Thursday, July 31, 2008

Research for your book?

You're in the middle of writing a story and you realize your character has to shoot a pistol, but you've never shot one. You don't own a gun.

You have to describe the weapon, the weight and feel of it, the recoil, how to site with it, etc. What do you do? do research. In my case, I didn't just search the internet or look up information at the library/bookstore, I did the hands-on approach. I have a friend that owns several weapons and he showed me them and let me try a few out. We went to his house where he owns 10 acres of land, he set up a paper target, then he told me to pick a gun and try it.

After almost falling on my butt, and he got a good laugh, my friend then showed me all the proper ways to hold a pistol, load it, aim it, and then pull the trigger. Through the course of this "research" I tried various weapons he had at his disposal.

To top off the at home research we went to a gun shop. The owner was very friendly and informative. He was very willing to answer any questions about all the guns in his shop, like what situation would you use one versus another, what do average police shoot, military, etc. He also was helpful in explaining the local gun laws. To my surprise, the gun shop owner offered to let me try a gun. He took me out in the back of the shop, handed me a Walther PPK, and had me aim for his big sand pile. Wow! What a racket. Then, the owner added a silencer to the weapon and I shot it again.

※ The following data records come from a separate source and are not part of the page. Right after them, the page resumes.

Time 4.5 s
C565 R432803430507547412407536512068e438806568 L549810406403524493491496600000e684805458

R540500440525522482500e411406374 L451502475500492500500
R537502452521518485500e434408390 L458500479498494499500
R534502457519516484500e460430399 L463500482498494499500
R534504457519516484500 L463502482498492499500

Not quite silent, but it wasn't deafening.

I took my research further and went to an actual firing range. A great experience. You walk in and have to show ID, select a weapon (unless you have your own), buy the bullets, and the number of targets you want to shoot at. You take all that and hearing protection into another room where you do the actual target shooting. This would be the firing range. It kinda reminds me of a driving ranges where each person has their own slot of space.

Anyway, I did took the lessons learned from my friend and the gun shop owner and applied them as I shot 50 rounds into several paper targets.

Although the internet makes doing research easy, the best research is going that extra step and checking things out for yourself. And when you write your various scenes, like I did in IT HAPPENS IN THREES, the reader will feel like they're right there because they're experiencing what you did through your words.

What research have you had to do?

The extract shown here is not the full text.